Other environmental works build a quieter atmosphere. The dazzling ''TV Clock'' presents an array of slanted lines on a gently curving string of 23 monitors. ''Moon Is the Oldest TV'' displays the lunar phases. A less impressive piece called ''Imagine There Are More Stars on the Sky Than Chinese on the Earth'' projects round, blurry images onto otherwise bare walls and ceiling.

Imposing works, every one. Yet there's a sense of whimsy lurking here--after all, the dominant motif is tropical fish! As it happens, Paik is a joker as well as a thinker, and he was a dadaist before he became a technologist. A sly sense of humor shines through much of his activity: There's a photograph of him in his music-student days, slumped over a keyboard in solemn slumber. There's his ''TV Chair,'' a gloriously impractical invention. There's the ''Violin With String,'' a bedraggled instrument to be dragged along the ground, and the ''TV Cello,'' built of working picture tubes.

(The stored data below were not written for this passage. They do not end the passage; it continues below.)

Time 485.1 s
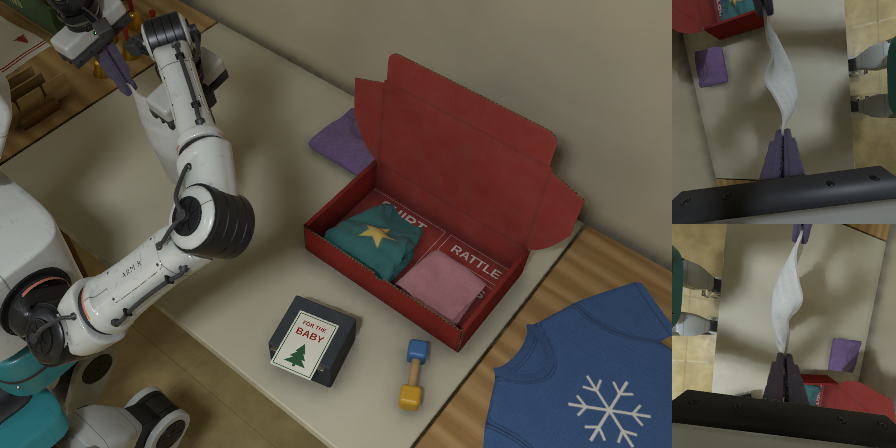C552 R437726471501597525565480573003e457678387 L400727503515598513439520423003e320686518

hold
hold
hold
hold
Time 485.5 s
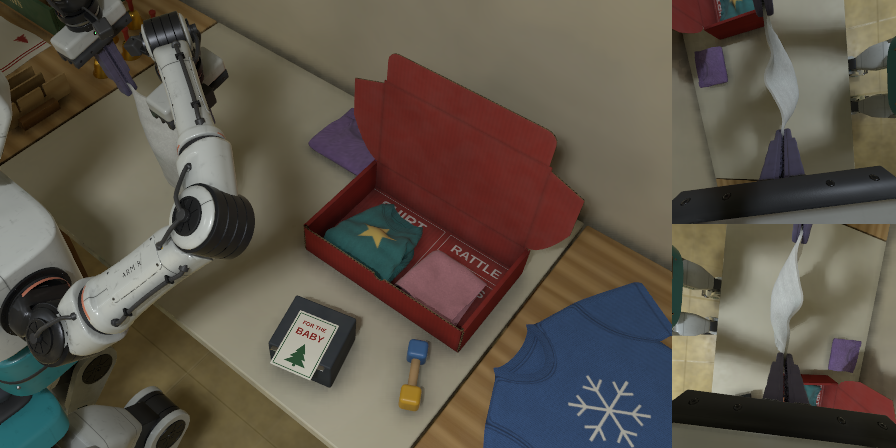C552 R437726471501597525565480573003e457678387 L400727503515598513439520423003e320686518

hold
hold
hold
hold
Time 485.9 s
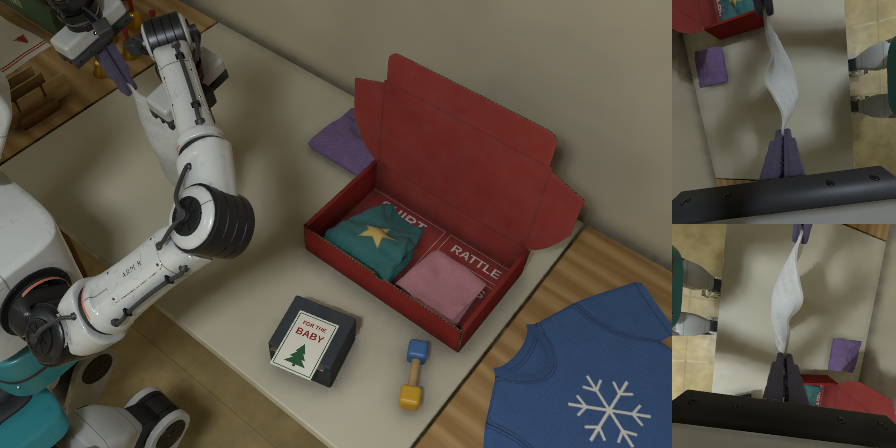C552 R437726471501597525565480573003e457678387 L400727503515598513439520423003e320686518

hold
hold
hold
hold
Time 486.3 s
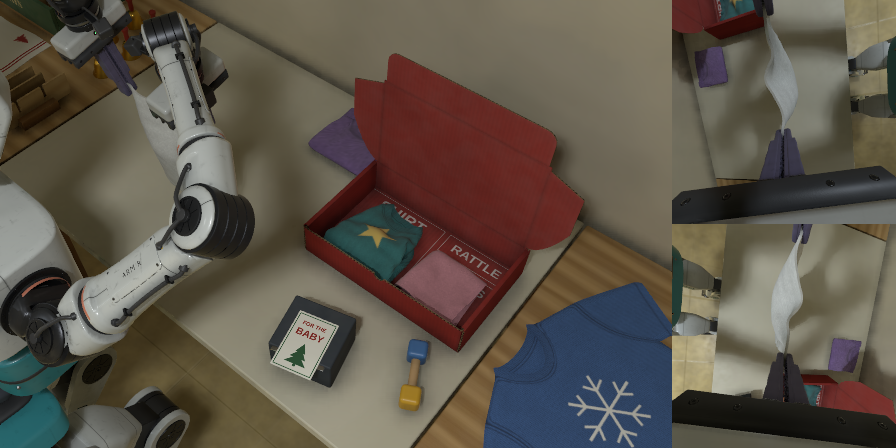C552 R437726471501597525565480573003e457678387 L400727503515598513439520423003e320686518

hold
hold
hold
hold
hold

Then too, Paik is not entirely a rampaging modernist. Tradition threads through his work, along with a wry nostalgia for nature. The fabulous ''TV Garden'' surrounds upended monitors with a lush roomful of green plants. Another work features a video image projected on a huge glass egg--giving a touch of the farmyard and a hint of three-dimensional television. The meditative ''TV Buddha'' is a stone statue contemplating its own ''live'' image on a monitor buried in dirt, while nearby a small copy of Rodin's ''The Thinker'' gazes at a tiny Sony screen. ''Real Fish/Live Fish'' juxtaposes more of those ubiquitous tropical fish with their own televised ghosts, in a punning comment on the word ''live.''

More radically yet, the wonderful ''Candle TV'' dispenses with electronics completely, replacing the picture tube with a lonely candle burning brightly in an empty console. Another piece contrasts a traditional sculpture with a fire-damaged TV set. Even a static work like ''Life Ring 66''--a beat-up old electromagnet--reflects a healthy demystification of technology.

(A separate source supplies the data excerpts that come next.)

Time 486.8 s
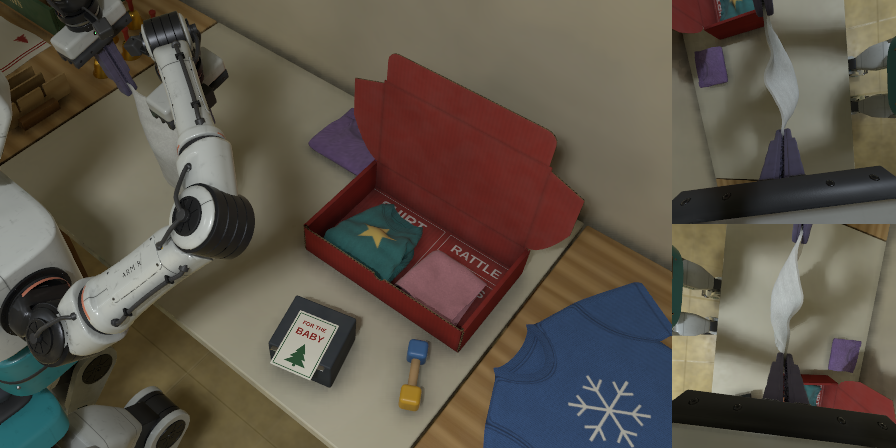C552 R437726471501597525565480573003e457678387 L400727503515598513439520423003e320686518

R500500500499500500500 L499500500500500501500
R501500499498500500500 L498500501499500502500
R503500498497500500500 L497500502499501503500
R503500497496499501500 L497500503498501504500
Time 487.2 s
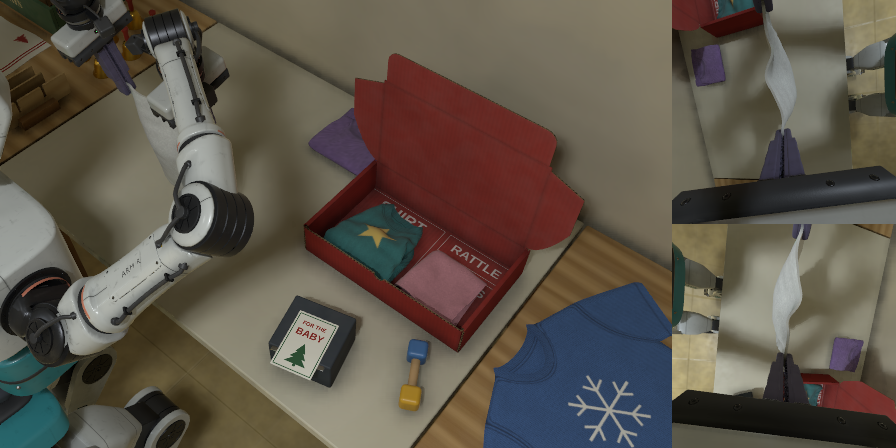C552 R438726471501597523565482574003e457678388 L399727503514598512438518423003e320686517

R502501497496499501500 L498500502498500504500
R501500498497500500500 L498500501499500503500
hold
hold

It seems clear that Paik is steeped in science, art, and nature, all at the same time. Some of his most expansive works are intimately tied to the computer age, from his friendly-looking robot (named K-456) to his babbling tower of TV tubes, the ''V-rymid.'' Yet touches of sea, sky, and earth are never absent for long. It's this balance of the timeless and the timely that puts Paik at the forefront of the burgeoning video-art movement. Firmly rooted in the real world, and swarming with tropical fish to prove it, his antic technologizing has a great deal to tell us.

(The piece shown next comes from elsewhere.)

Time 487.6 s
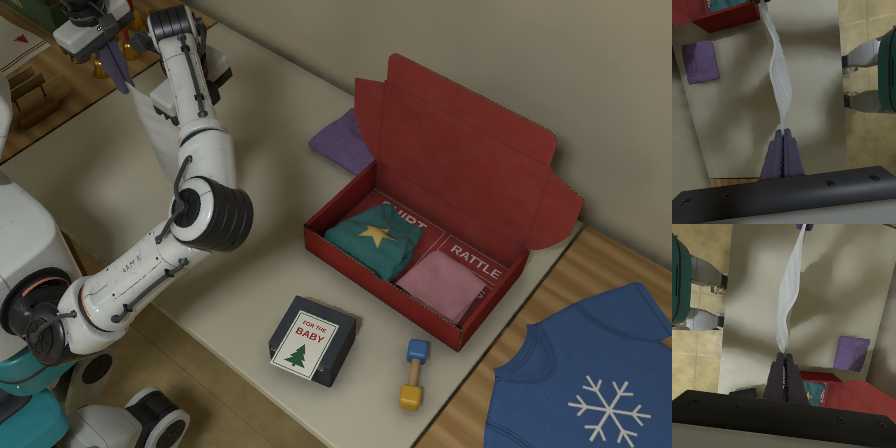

The exhibition of works by Nam June Paik will continue at the Whitney through June 27. In conjunction with it, a selection of Paik videotapes will be shown on Channel 13 in New York each Sunday evening through June 20. The museum will sponsor a panel discussion of Paik's art on May 21, and performances by Paik and cellist Charlotte Moorman will take place on June 2 and 3.

After closing at the Whitney, the exhibition is tentatively scheduled for the Museum of Contemporary Art in Chicago, the National Gallery in West Berlin, and the Museum Moderner Kunst in Vienna.